A 77-year old man was sent for cardiac stimulation for syncope and complete atrioventricular block at County Emergency Hospital, Baia Mare, Romania. One hour after the procedure, the patient developed diffuse thoracic pain. Chest X-ray and ecocardiography were done for right ventricular perforation suspicion. There was no lead displacement, but ecocardiography showed a 5 mm anterior pericardial effusion and right atrial and ventricular endomyocardial masses that caused tricuspid valvular obstruction with a mean pressure gradient of - 9.11 mmHg (Figs 1, 2).

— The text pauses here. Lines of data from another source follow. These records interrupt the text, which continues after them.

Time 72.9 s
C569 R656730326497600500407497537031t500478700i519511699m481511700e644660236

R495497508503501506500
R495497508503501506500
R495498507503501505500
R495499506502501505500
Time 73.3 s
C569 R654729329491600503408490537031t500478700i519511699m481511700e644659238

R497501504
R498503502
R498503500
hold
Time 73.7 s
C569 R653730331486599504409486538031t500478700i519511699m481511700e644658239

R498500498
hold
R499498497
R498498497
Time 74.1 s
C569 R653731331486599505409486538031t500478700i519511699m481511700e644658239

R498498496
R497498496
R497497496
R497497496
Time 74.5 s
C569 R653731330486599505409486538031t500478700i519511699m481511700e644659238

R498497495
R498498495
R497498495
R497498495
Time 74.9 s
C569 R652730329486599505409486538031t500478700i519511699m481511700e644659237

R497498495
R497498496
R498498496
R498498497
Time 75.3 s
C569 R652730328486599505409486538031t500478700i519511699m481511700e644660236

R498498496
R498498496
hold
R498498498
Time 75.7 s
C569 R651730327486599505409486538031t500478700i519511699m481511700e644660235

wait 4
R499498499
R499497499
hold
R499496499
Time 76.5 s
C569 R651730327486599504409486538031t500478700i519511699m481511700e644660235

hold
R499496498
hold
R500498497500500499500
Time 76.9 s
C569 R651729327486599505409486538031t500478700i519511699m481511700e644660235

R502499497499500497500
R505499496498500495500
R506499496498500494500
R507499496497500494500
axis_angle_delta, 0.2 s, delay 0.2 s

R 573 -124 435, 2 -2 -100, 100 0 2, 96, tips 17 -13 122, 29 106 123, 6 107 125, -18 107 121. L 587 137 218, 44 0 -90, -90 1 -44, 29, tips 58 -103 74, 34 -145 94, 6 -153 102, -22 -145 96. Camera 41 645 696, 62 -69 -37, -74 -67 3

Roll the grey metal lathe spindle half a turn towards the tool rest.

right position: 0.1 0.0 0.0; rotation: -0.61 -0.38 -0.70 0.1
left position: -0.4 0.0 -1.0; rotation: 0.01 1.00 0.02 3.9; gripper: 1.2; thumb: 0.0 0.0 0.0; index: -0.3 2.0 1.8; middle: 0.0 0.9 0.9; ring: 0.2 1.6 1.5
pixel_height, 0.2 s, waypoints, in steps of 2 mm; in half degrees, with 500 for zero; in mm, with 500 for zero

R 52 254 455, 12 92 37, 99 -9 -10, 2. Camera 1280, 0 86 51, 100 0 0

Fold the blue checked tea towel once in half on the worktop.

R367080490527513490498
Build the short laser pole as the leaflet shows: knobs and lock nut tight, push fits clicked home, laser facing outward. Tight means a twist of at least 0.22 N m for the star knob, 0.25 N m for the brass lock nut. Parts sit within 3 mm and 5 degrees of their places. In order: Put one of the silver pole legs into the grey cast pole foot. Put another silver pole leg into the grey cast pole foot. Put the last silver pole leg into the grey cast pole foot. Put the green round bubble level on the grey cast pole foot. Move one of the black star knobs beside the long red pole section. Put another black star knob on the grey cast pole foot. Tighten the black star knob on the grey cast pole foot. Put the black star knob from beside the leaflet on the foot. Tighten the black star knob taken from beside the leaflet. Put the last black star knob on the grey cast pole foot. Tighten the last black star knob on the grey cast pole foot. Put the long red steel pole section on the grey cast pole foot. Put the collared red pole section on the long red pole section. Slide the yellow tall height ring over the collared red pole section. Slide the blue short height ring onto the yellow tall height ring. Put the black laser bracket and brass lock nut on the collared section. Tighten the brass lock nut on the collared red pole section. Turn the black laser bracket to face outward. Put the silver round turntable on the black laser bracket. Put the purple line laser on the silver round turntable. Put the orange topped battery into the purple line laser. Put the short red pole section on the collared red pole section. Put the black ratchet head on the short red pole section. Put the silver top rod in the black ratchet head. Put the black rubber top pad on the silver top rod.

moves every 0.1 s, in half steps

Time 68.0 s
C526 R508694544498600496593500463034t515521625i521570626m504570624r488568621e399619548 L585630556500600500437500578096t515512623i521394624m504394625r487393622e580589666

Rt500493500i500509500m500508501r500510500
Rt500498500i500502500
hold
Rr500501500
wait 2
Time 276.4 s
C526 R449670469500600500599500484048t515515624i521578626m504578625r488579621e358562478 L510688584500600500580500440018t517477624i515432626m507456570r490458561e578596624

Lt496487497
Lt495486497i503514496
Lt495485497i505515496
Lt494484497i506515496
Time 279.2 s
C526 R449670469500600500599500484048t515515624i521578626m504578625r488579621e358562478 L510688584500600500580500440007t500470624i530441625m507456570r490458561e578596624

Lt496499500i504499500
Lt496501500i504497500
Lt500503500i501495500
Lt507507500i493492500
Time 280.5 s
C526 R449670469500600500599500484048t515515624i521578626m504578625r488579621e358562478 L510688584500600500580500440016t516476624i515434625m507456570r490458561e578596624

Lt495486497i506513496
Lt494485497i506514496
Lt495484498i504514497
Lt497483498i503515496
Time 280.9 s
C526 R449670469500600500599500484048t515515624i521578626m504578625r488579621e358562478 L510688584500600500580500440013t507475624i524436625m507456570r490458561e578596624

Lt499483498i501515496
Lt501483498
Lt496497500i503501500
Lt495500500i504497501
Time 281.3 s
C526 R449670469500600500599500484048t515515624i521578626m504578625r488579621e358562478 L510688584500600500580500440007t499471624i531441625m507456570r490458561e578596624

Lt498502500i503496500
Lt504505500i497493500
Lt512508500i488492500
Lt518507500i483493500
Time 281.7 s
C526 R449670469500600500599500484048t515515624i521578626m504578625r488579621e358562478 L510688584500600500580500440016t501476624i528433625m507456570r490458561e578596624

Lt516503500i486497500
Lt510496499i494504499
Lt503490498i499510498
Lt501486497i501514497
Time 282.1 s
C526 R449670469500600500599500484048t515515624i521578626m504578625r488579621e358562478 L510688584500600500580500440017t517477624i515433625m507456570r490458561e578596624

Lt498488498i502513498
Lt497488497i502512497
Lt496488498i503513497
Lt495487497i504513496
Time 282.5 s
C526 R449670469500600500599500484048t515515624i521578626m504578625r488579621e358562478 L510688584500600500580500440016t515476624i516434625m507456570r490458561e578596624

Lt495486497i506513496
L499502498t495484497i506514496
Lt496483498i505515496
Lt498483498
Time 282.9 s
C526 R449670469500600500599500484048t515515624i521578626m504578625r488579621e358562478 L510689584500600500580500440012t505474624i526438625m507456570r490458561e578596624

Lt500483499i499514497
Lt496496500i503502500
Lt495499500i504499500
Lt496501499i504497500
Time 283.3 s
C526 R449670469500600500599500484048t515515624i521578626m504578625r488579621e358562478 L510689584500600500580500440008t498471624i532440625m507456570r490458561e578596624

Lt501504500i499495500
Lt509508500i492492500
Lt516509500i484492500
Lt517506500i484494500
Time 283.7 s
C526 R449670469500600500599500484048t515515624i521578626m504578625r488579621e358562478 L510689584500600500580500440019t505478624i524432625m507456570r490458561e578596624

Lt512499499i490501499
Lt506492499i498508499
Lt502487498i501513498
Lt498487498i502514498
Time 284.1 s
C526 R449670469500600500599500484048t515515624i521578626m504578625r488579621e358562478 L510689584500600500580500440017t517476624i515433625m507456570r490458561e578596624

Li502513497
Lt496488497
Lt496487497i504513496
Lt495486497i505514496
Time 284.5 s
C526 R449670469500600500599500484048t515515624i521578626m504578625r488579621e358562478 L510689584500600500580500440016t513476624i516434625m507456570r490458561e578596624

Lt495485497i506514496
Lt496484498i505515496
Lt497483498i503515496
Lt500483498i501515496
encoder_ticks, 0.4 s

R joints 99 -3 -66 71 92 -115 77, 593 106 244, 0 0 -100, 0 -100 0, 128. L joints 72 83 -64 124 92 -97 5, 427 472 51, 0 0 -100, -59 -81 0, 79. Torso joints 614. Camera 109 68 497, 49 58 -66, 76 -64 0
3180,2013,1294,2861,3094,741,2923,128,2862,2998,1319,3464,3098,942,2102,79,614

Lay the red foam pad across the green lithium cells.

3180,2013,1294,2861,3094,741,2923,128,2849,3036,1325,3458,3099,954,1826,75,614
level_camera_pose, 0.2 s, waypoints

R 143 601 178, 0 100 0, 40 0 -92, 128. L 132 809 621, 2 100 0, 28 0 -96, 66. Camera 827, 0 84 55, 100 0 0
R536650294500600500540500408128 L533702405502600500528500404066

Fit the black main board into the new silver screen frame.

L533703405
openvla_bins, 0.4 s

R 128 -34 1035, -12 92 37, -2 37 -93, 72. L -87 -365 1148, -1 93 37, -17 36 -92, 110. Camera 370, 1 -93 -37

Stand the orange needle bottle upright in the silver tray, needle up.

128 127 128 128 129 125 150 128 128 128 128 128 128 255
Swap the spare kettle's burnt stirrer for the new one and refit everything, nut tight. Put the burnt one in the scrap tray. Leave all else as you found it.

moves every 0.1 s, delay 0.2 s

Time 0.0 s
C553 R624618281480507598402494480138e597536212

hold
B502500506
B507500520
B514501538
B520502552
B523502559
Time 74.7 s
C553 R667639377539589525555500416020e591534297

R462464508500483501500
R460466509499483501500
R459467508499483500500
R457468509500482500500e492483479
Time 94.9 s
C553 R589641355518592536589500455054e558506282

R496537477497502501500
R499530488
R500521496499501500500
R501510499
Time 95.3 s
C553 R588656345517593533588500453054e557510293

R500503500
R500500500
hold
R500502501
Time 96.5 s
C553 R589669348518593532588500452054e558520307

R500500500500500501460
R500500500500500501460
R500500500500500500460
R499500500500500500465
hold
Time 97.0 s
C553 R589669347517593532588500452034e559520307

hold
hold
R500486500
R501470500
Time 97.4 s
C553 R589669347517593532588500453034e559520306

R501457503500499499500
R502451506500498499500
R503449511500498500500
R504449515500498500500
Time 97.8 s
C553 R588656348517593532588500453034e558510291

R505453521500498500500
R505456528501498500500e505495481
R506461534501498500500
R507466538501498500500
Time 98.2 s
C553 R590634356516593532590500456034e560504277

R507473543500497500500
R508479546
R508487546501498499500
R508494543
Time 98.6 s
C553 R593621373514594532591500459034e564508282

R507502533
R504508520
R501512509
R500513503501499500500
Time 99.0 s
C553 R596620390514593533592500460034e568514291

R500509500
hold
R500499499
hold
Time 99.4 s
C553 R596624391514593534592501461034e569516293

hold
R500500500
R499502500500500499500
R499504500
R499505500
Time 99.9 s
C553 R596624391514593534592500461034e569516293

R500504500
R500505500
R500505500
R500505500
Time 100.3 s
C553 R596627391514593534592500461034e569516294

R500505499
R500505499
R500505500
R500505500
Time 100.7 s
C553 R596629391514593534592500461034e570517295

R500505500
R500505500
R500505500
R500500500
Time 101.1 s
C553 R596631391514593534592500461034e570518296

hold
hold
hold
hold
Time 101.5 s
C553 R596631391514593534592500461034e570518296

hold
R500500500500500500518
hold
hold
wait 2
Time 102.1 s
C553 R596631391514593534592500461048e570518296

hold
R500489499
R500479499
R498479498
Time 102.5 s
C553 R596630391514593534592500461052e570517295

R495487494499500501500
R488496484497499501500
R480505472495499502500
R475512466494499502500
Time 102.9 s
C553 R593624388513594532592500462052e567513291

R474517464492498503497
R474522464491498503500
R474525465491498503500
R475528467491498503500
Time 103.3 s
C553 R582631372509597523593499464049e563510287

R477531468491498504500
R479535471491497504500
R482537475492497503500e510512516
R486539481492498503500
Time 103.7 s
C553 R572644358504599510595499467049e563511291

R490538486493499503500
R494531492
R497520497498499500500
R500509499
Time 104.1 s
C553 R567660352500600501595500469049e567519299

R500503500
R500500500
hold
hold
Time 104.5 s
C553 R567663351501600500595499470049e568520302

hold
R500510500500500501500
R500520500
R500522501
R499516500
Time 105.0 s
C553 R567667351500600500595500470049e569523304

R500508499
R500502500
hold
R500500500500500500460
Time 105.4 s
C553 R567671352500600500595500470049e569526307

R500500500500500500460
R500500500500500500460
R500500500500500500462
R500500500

- 2 D Echocardiogram showing a small pericardial effusion.

- Tricuspid Doppler flow with gradient.
A CT-angio scanning confirmed the presence of an extensive filling defect in the right atrium and right ventricle with tricuspid valvular and right coronary ostium infiltration (Figs 3, 4). The CT image was characteristic of primary cardiac angiosarcoma. This case was one of the rare cases in whom the diagnosis was made accidental but antemortem. Histopathological confirmation was not available. Patient was only medically treated (no oral anticoagulation) and died three months later with stroke, probably embolic from angiosarcoma.

- CT angiogram with mass lesion (RV, LV, right & left ventricle; RA, LA, right & left atrium).